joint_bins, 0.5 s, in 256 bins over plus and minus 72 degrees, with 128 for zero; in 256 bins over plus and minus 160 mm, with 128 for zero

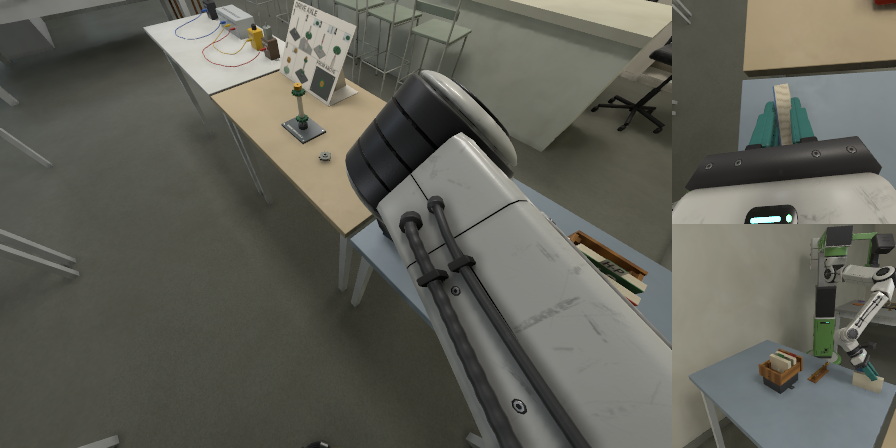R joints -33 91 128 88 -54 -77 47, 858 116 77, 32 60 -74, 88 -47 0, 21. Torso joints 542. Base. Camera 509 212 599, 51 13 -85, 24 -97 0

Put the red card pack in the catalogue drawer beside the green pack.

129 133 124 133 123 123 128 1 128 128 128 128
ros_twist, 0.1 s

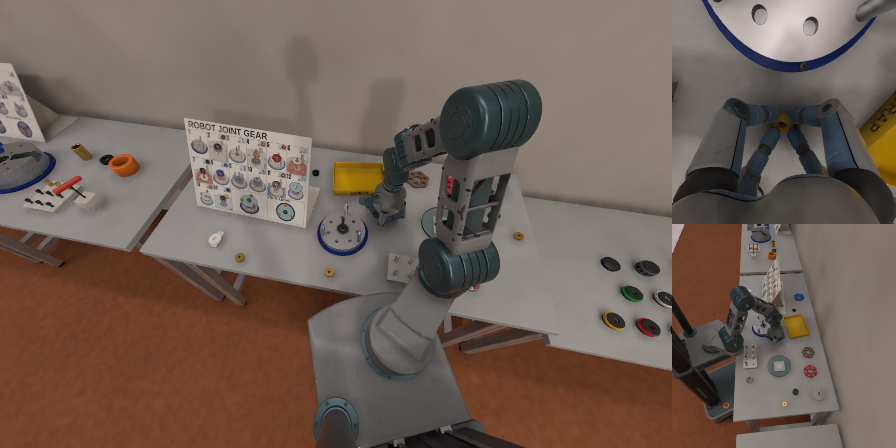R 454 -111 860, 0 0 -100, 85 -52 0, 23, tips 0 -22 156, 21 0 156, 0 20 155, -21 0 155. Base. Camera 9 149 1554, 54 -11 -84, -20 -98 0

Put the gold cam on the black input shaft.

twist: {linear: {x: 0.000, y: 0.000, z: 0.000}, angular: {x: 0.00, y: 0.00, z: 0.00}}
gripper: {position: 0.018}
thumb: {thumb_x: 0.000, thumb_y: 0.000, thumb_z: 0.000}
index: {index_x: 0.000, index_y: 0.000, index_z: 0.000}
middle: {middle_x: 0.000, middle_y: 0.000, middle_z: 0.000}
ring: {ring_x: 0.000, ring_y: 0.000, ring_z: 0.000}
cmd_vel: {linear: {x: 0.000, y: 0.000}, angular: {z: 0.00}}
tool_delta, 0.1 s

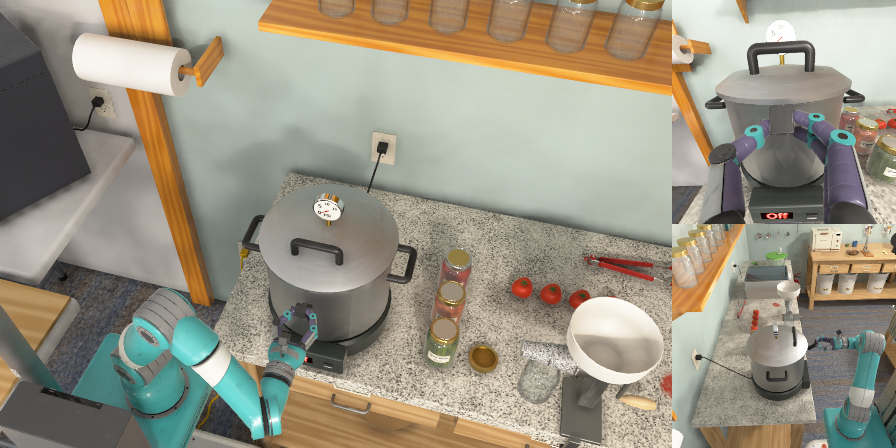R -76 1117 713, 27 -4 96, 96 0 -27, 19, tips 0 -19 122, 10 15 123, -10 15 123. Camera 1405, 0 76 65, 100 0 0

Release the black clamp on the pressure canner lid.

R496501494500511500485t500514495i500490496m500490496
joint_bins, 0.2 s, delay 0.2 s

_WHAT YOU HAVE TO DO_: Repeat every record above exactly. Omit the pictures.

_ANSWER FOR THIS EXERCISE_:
joint_bins, 0.5 s, in 256 bins over plus and minus 72 degrees, with 128 for zero; in 256 bins over plus and minus 160 mm, with 128 for zero

R joints -33 91 128 88 -54 -77 47, 858 116 77, 32 60 -74, 88 -47 0, 21. Torso joints 542. Base. Camera 509 212 599, 51 13 -85, 24 -97 0

Put the red card pack in the catalogue drawer beside the green pack.

129 133 124 133 123 123 128 1 128 128 128 128
ros_twist, 0.1 s

R 454 -111 860, 0 0 -100, 85 -52 0, 23, tips 0 -22 156, 21 0 156, 0 20 155, -21 0 155. Base. Camera 9 149 1554, 54 -11 -84, -20 -98 0

Put the gold cam on the black input shaft.

twist: {linear: {x: 0.000, y: 0.000, z: 0.000}, angular: {x: 0.00, y: 0.00, z: 0.00}}
gripper: {position: 0.018}
thumb: {thumb_x: 0.000, thumb_y: 0.000, thumb_z: 0.000}
index: {index_x: 0.000, index_y: 0.000, index_z: 0.000}
middle: {middle_x: 0.000, middle_y: 0.000, middle_z: 0.000}
ring: {ring_x: 0.000, ring_y: 0.000, ring_z: 0.000}
cmd_vel: {linear: {x: 0.000, y: 0.000}, angular: {z: 0.00}}
tool_delta, 0.1 s

R -76 1117 713, 27 -4 96, 96 0 -27, 19, tips 0 -19 122, 10 15 123, -10 15 123. Camera 1405, 0 76 65, 100 0 0

Release the black clamp on the pressure canner lid.

R496501494500511500485t500514495i500490496m500490496
joint_bins, 0.2 s, delay 0.2 s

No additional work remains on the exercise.